По ту сторону добра и зла. Прелюдия к философии будущего
Шрифт:
Есть обороты и изречения человеческого ума, есть сентенции — этакие небольшие пригоршни слов, в которых внезапно кристаллизуется целая культура, целое общество. Сюда относятся и следующие случайные слова, сказанные госпожой де Ламбер своему сыну: «mon ami, ne vous permettez jamais que de folies, qui vous feront grand plaisir» [71] — между прочим, самые достойные матери и умные слова, которые мать когда-либо обращала к сыну.
71
«мой друг, никогда не позволяйте себе ничего, кроме сумасбродств, которые доставляют вам большое удовольствие» (фр.).
То, что Данте и Гёте думали о женщине, — первый, когда он пел «ella guardava suso, ed io in lei» [72] {24} , второй, когда он перевёл это так: «вечная женственность тянет нас к ней» {25} — я не сомневаюсь, что всякая более благородная женщина будет противиться такому убеждению, потому что то же самое она думает о Вечно-Мужественном...
72
«она смотрела ввысь, а я в неё» (ит.).
Где мужчина к нам ползёт, мигом скука прочь уйдёт!

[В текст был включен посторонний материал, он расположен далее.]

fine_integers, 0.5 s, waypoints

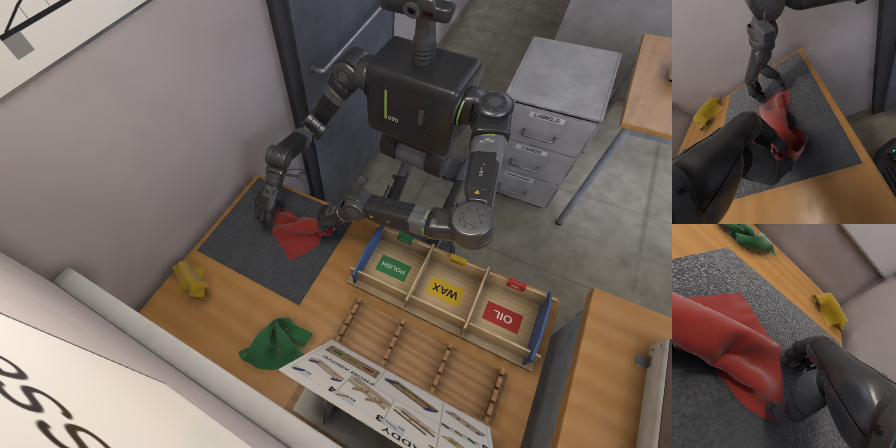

Седина, ах! и наука — добродетели порука.
Как бы умной мне прослыть? Молча чёрное носить.
Счастье в дом, тоска из дому. Слава Богу — и портному!
Молода: цветущий грот. Чуть стара: дракон ползёт.
Знатен, статен, ну и, к слову, он мужчина: мне б такого!
Мало слов, одна лишь суть — для ослицы скользкий путь!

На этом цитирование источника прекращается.